The Trump administration has launched a direct assault on medical research, by drastically slashing the research funds for academic research across all disciplines.
The massive cuts to the National Institutes of Health (NIH) have been the focal point of reporting on these cuts to research funding, but if these cuts go through, they will disrupt the entire model for research in the United States.
Ever since the Second World War, the federal government and state governments have partnered with research laboratories, hospitals, and universities to share the costs of fundamental and applied research in all disciplines. The cost-sharing model is based on the federal government providing “indirect” costs to laboratories and universities that have to build laboratories, offices, and infrastructure to provide space for conducting research. Cost-sharing percentages are contractually negotiated between labs, universities, and federal agencies.
This research model has made the United States the leader of research in the entire world.
Curtailing federal research funding will halt most medical and scientific research, which rely on massive funding to construct laboratories and instrumentation. Research in psychology, sociology, anthropology, and other social sciences will also be heavily disrupted. Research on the humanities, arts, and education will be less directly affected, since their universities receive much smaller, if any, “indirect” costs.
However universities’ internal small research grants and awards for grant development, summer research, graduate training, graduate research in all disciplines are funded by cost-sharing models. So, these will also be cut.
These cuts do not represent cost-saving measures. Instead, they represent an attempt to torpedo the entire research model of the United States. This is one front in a Culture War on science and knowledge being waged by politicians and business owners.
WAMU’s A1 News Program offers a good discussion of how the cuts to research funding will affect medical research.

“The U.S. National Institutes of Health, or NIH, is the largest funder of biomedical research in the world.

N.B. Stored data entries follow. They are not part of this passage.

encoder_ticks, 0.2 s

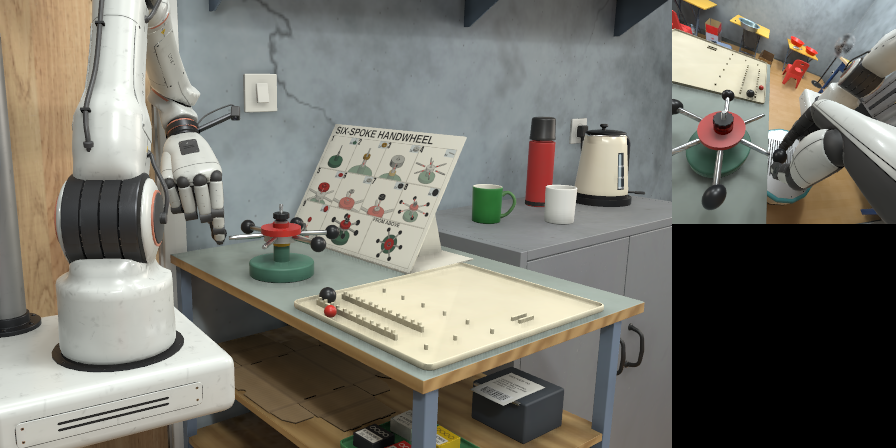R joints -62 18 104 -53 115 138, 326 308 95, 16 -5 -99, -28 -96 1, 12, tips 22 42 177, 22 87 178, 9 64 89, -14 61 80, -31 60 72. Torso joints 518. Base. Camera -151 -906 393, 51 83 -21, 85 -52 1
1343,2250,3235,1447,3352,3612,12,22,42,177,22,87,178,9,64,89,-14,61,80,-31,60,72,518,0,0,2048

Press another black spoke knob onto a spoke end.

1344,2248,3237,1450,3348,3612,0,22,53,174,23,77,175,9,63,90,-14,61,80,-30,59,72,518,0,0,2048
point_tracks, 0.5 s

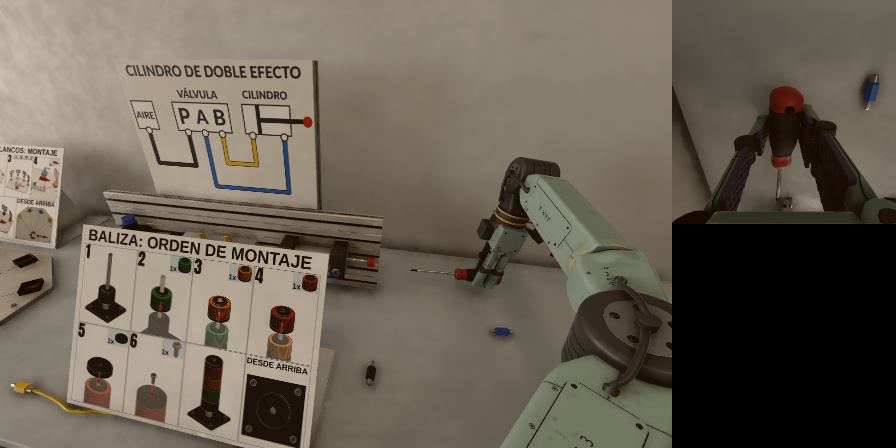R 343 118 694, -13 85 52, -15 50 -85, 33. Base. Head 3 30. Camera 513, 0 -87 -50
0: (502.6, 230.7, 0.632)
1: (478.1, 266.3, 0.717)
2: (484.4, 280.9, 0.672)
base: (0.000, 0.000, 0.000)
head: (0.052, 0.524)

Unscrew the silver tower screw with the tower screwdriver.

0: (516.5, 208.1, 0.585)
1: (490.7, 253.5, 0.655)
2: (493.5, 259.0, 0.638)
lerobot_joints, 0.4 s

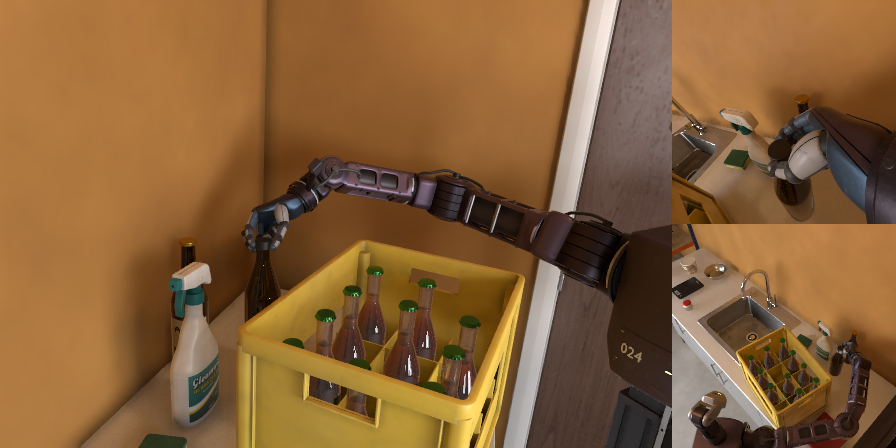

“Last year, the agency put more than $32 billion towards trying to better understand cancer, genetics, and infectious diseases. That’s according to a New York Times analysis of agency data. It also helped fund the mRNA technology that led to the COVID-19 vaccines.
“In short, these grants bolster our scientific knowledge and help protect us. But that funding is under threat.
“Earlier this month, the Trump administration announced plans to seriously cut scientific spending. And thousands of employees across federal health agencies like the NIH and the Centers for Disease Control were laid off over the weekend.
“A federal judge ordered the Trump administration to temporarily pause its plans, but what could this loss mean for the future of science and medical research in the country?”
WAMU’s 1A reports on “Scientific Method: What NIH Funding Cuts Mean for Medical Research” (19 February 2025).